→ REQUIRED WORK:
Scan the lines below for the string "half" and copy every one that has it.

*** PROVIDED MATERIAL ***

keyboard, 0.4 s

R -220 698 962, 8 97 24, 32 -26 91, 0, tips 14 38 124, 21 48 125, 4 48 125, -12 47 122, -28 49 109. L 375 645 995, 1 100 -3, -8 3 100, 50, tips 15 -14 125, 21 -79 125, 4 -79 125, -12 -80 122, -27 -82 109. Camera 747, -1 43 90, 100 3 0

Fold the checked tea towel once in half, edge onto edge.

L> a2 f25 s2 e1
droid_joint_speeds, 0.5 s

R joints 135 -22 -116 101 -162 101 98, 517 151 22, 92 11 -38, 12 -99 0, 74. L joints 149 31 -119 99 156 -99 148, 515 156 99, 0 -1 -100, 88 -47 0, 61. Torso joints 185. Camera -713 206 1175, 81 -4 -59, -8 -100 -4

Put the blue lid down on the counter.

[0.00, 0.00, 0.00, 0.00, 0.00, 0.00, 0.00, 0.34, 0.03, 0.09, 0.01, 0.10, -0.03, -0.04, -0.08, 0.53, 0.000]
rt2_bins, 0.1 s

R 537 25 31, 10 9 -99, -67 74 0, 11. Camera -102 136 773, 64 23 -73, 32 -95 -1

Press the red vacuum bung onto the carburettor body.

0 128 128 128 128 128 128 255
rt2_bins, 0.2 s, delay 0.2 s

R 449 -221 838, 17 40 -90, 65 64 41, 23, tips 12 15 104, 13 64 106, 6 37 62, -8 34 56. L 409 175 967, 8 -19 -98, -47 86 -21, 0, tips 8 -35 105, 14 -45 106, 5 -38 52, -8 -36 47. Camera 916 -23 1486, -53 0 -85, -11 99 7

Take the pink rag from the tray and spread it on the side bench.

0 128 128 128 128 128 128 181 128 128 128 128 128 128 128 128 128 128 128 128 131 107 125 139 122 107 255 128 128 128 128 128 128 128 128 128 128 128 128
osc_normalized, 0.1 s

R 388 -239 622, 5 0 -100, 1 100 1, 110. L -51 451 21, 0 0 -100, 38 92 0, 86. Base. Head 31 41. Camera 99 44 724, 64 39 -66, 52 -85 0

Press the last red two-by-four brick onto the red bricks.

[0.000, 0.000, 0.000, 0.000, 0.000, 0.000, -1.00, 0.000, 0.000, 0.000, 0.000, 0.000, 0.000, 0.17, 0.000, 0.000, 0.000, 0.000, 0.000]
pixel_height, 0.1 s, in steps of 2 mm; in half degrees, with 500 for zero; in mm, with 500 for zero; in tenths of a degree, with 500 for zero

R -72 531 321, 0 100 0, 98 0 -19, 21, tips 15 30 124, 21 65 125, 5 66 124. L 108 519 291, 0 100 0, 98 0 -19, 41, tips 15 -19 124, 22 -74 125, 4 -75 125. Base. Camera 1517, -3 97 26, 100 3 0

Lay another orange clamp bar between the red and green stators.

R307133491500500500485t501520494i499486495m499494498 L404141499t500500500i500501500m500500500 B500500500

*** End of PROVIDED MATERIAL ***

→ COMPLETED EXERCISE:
Fold the checked tea towel once in half, edge onto edge.
pixel_height, 0.1 s, in steps of 2 mm; in half degrees, with 500 for zero; in mm, with 500 for zero; in tenths of a degree, with 500 for zero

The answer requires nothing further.